1. The Maidens by Alex Michaelides

The Maidens is the most natural next read, coming from Michaelides himself. Mariana Andros, a grief-stricken group therapist, becomes convinced that a charismatic Greek-tragedy professor is murdering his female students at Cambridge. The same ingredients are here: a fixated investigator, classical mythology threaded through the plot, and a closing twist designed to make you re-read everything.

2. Behind Her Eyes by Sarah Pinborough

Behind Her Eyes is famous for an ending so audacious it spawned the hashtag #WTFThatEnding. Louise begins an affair with her psychiatrist boss and an uneasy friendship with his wife, and the deeper she digs the stranger their marriage looks. Like The Silent Patient, it uses shifting points of view and a withheld secret to pull the rug out at the very last moment.

3. Verity by Colleen Hoover

In Verity, struggling writer Lowen is hired to finish a bestselling author’s series and discovers an unpublished manuscript that reads like a confession. The obsessive, claustrophobic atmosphere and an unreliable narrative voice make it a perfect match for fans of Alicia Berenson’s story. The ambiguous ending keeps readers arguing for days, just as Michaelides’s twist does.

4. Gone Girl by Gillian Flynn

Gone Girl practically wrote the rules of the modern domestic thriller. When Amy Dunne vanishes on her wedding anniversary, every assumption about her marriage to Nick is turned inside out by a mid-book reveal that changed the genre. If the unreliable narration in The Silent Patient is what hooked you, Flynn’s masterpiece is essential reading.

5. The Patient by Jasper DeWitt

The Patient takes the therapy-room premise even darker. An ambitious young psychiatrist becomes obsessed with a man who has been committed to a mental hospital since childhood, convinced he can cure a case everyone else has given up on. The slow-burn dread and the doctor-patient power struggle echo Theo Faber’s dangerous fixation on Alicia.

6. The Silent Companions by Laura Purcell

The Silent Companions shares more than a word in its title. A newly widowed, pregnant woman arrives at a remote country house and finds unsettling wooden figures that seem to move. Purcell’s gothic chiller swaps the therapy room for a haunted estate, but the creeping psychological unease and the question of what is real will satisfy readers who loved the eerie tension of The Silent Patient.

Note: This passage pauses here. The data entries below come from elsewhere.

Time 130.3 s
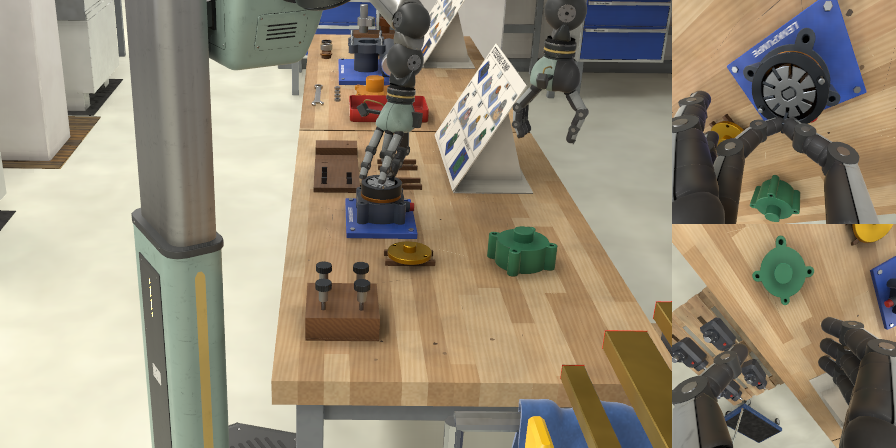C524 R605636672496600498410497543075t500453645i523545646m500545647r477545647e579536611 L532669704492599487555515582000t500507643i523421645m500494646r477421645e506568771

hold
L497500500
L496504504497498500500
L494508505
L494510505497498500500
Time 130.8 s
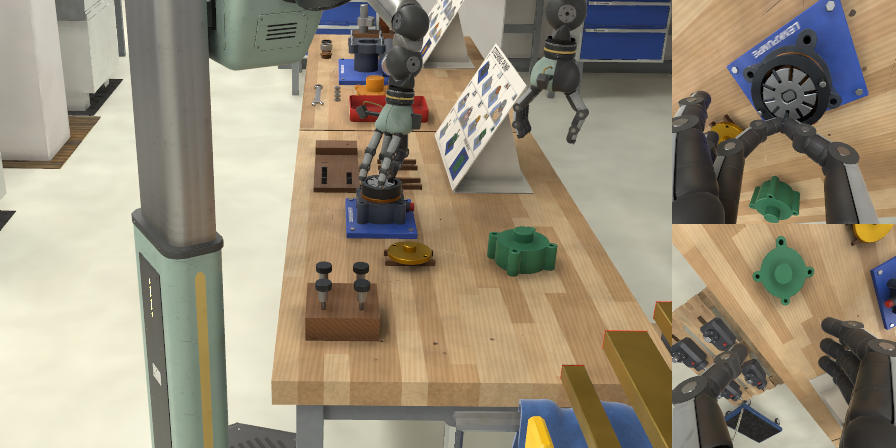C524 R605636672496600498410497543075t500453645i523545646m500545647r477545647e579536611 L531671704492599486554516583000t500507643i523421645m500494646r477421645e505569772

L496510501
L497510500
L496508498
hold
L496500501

7. The Family Upstairs by Lisa Jewell

In The Family Upstairs, a young woman inherits a London mansion where, years earlier, three adults were found dead in an apparent suicide pact and a baby was left alive. Jewell unspools the dark family secret across timelines and narrators, building the same slow-burn suspense and shocking revelations that define Michaelides’s work.

8. I Let You Go by Clare Mackintosh

I Let You Go opens with a hit-and-run that kills a child, then follows a grieving woman who flees to the Welsh coast to rebuild her life. A structural twist roughly halfway through reframes everything you thought you understood, in the same tradition as The Silent Patient. Mackintosh, a former police officer, grounds the suspense in painful psychological realism.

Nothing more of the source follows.